Which path then should the gifted choose for themselves? Should one live as a proud pariah or eternally condemn oneself to the fate of inert impotence? The question itself poses a seething paradox, because even if one were to pick the former things won't ever grow easy, the risks attendant with pacifism or aggression, the only two approaches available, then springing to life, accentuated further by the one immutable dimension to the mutant conundrum: the inability of humans to rise above their prejudices.
It is these emotionally resonant thematic threads that have since its inception set the XMen series apart from other superhero productions, interwoven as they are through deftly layered and penetrating allegory: the omnipotent thesis being the trials and inner conflicts of social misfits, the discrimination and dilemmas faced by minorities, be they ethnic, sexual, religious or whatever.
Should a people assert the right to coexist under the umbrella of a proud and distinct identity or should they always aspire to blend in with the mainstream? Is society hardwired to fear those who look and behave differently? Is it possible to convince people to think in a manner that runs counter to their primal instincts?
Apocalypse is a great spectacle, as are all the XMen movies without exception. But let's be honest here. Really honest. It is not the best film of the franchise, the thus far unsurpassed one being Days of Future Past followed closely by First Class and X2.
And this is chiefly down to the fact that this latest instalment, save for Magneto's backstory, which in retrospect appears tired and stale, fails to pose any searing questions or to explore the though- processes and predicaments of the characters.

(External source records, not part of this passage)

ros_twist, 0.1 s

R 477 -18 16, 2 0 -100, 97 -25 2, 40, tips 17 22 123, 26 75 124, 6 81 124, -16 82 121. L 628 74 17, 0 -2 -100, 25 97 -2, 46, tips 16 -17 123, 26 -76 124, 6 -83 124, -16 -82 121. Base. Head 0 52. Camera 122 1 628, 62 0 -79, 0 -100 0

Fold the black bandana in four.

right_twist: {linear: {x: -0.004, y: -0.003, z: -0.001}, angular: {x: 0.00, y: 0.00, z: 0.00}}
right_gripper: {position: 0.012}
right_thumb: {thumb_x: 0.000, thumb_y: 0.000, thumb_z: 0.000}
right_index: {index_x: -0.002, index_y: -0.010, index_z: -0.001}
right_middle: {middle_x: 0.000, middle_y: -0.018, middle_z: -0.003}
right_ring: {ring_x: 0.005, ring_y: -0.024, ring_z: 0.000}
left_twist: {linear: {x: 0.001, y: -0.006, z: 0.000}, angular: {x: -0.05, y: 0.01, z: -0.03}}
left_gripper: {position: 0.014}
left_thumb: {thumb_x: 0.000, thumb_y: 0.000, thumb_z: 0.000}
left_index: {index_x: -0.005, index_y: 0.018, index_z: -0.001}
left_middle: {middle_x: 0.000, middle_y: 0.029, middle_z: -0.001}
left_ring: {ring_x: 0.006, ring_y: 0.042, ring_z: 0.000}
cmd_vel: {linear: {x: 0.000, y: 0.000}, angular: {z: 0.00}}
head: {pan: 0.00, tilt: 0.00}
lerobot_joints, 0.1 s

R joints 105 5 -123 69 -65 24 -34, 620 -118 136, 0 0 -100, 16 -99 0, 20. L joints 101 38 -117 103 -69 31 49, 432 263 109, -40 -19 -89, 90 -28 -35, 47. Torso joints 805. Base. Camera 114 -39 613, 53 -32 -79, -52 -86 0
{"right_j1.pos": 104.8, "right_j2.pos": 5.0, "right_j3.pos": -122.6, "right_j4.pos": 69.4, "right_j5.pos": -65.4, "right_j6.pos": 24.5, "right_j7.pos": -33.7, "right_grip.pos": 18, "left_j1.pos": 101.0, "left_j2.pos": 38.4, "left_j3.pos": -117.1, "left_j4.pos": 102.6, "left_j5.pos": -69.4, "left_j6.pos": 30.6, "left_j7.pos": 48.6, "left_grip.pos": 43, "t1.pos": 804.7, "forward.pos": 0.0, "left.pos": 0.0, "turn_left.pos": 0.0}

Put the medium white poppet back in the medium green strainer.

Instead we're served just another superhero movie populated with a galaxy of CGI-enhanced mutants, whose motivations despite the actors' tremendous performances (especially from the latest entrants), fall emotionally flat.
What's more, whilst the previous two instalments in the series drew on historical events in the time-period in which they were set (Cuban Missile Crisis and Vietnam War), Apocalypse could well have occurred at any time period. The film is none the richer for being set in the 80s.
The plot is straightforward. In 1983, the mutant Apocalypse, having amassed the powers of many other mutants over millennia, awakens from a slumber and vows to destroy mankind and take over the world. With the help of his Four Horsemen, Psylocke, Storm, Archangel and a broken Magneto, Apocalypse plans to create a new for mutants-only world. As the earth convulses in doomsday throes, the X-Men, led by Professor Charles Xavier work together to prevent Apocalypse and his team from succeeding.
The performances are as usual all superb and the CGI eye-arresting. But the two performances that stand out are those of Jean Grey, whose perceptivity and latent vigour were brought alive to pitch-perfection by Sophie Turner, and of Quicksilver, played by Evan Peters, whose comic relief was so good that I will re-watch the film for just his scenes. I had high expectations from Oscar Isaac, but it seemed like his acting talents have been overmasked by CGI, so much so that he appears as generic a villain as any and his actions are the less menacing for it.
Nevertheless, the closing battle scene is as grand and edge-of-the- eat nerve-racking as one might expect of an XMen movie; but do note that its enjoyment and understanding, as of that of the film's as whole, will be compromised on for those not familiar with the events and characters of the previous XMen films.